Running the IRA required paying hundreds of tech-savvy English-literate Russians to build online personas and create several posts a day in their voices. That process is now fully automated. We should expect social media platforms like Facebook and Twitter to fill up with automatically generated propaganda promoting the points of view of controversial political figures.

Unfortunately, it is difficult for people to navigate a landscape in which an enormous amount of the content they are exposed to appears to favour one point of view. The natural tendency, when bombarded with posts claiming the invasion of Ukraine is legitimate, is to wonder whether your support for Kyiv is misinformed or ill-considered. Do these apparently ordinary Russians and apparently pro-Putin Europeans have a point?

It will be a huge challenge to keep these new junk accounts in check—and unfortunately, platforms have all the wrong incentives when it comes to combatting the problem. Elon Musk, witnessing the fallout from his mismanagement of Twitter, may welcome the advent of these robots hosting controversial and high-engagement content, just so long as his advertisers do not complain that they are wasting money in selling ads to ChatGPT-empowered robots.

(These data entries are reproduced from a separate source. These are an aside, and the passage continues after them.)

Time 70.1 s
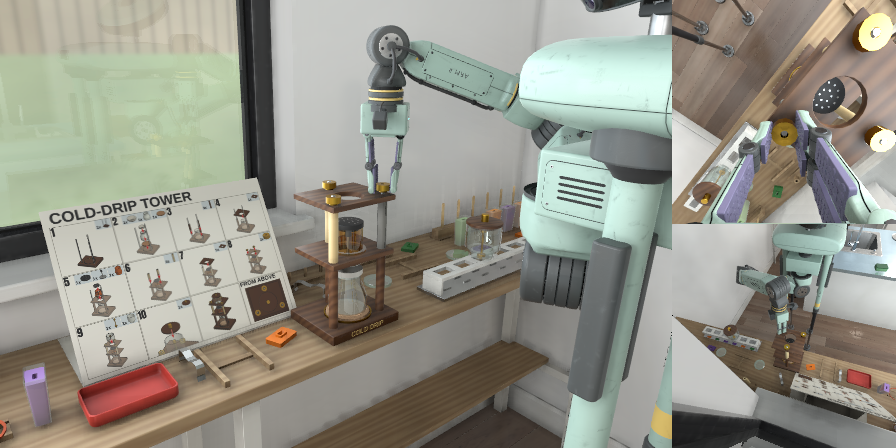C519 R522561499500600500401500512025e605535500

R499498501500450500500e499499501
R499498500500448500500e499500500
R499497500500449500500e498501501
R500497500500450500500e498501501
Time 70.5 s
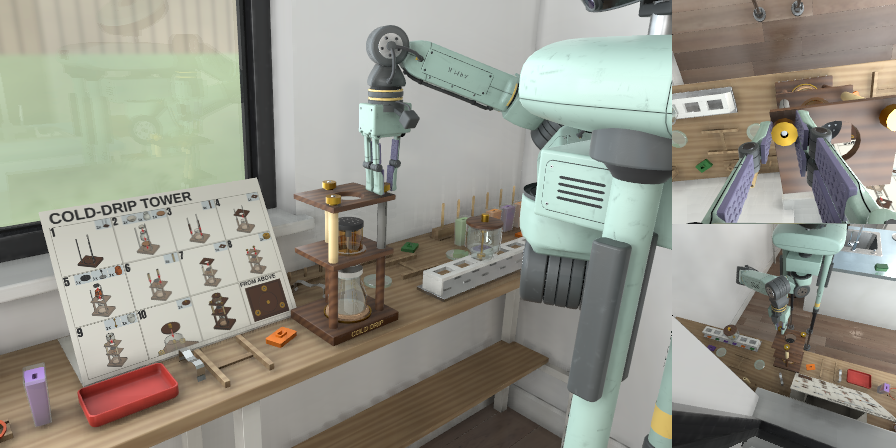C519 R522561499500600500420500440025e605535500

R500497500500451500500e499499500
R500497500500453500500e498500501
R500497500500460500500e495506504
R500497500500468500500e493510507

How do we respond when content is being created not for our benefit, but to fool search engines or promote extreme points of view? I recently had a preview of one possible answer with a system called the Otherweb, created by AI programmer Alex Fink. The Otherweb attempts to sort through the news of the day and delete “anti-news”. Anti-news is content created by professional news organisations that has no actual news value—his favourite example is a headline from a credible source that read, “Stop what you’re doing and watch this elephant play with bubbles”. This sort of content is created by humans to grab attention: it doesn’t provide useful information about the world, though it might be diverting for a period of time.

Anti-news is Fink’s bête noire, and he has devoted substantial thought to creating a news stream devoid of clickbait and other forms of anti-news. Each day I now receive a newsletter from the Otherweb that has distilled thousands of news stories down to nine selected for their apparent neutrality and newsworthiness. The system works extremely well: in a few moments I get a quick overview of newsworthy headlines with no attempts to capture and redirect my attention.

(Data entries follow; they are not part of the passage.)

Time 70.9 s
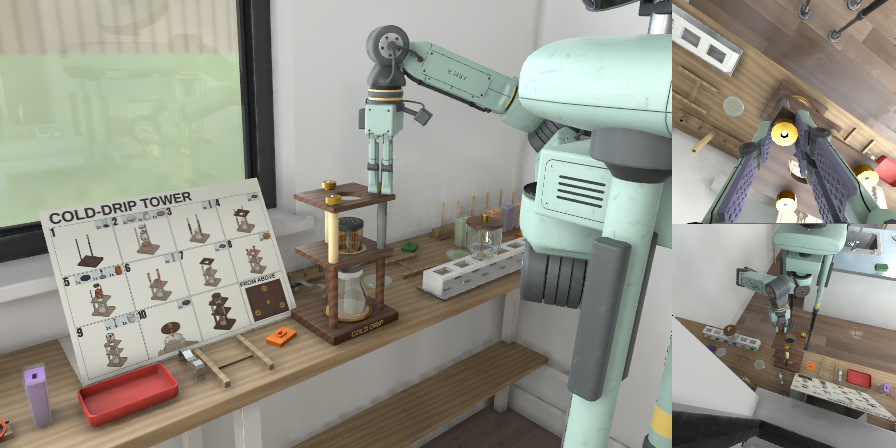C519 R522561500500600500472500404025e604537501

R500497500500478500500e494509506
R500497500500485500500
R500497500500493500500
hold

There is an irony in seeking the help of AI to help find our way through a landscape filled with junk created by rival systems of AI. We might have avoided this problem had OpenAI, the creators of ChatGPT, been more responsible in the way it released its tool to the public. It seems likely that users will be able to use ChatGPT or something similar in the very near future, creating an endless stream of junk that can be harnessed either for search engine optimisation or the generation of propaganda. Here’s hoping we quickly see innovation in tools that help us fight back.

We might also benefit from rethinking the incentives that make the current internet work. Spam is a function of an ad-supported internet with constant competition for users’ attention. If we worked on something closer to a subscription model, material would have to be higher quality for users to be willing to pay for it. And if systems like Reddit did not reward users simply for creating content that people happen to engage with, they would have fewer incentives to inflate their post count by publishing junk.

Perhaps there is a way to build incentives that reward high-quality engagement and strongly penalise people for posting AI-generated junk. But for now it seems likely that this battle for our attention will head further into surreal, Borgesian territory as we navigate an infinite series of hexagonal galleries online, armed with tools to help us find those increasingly rare nuggets of genuine human insight.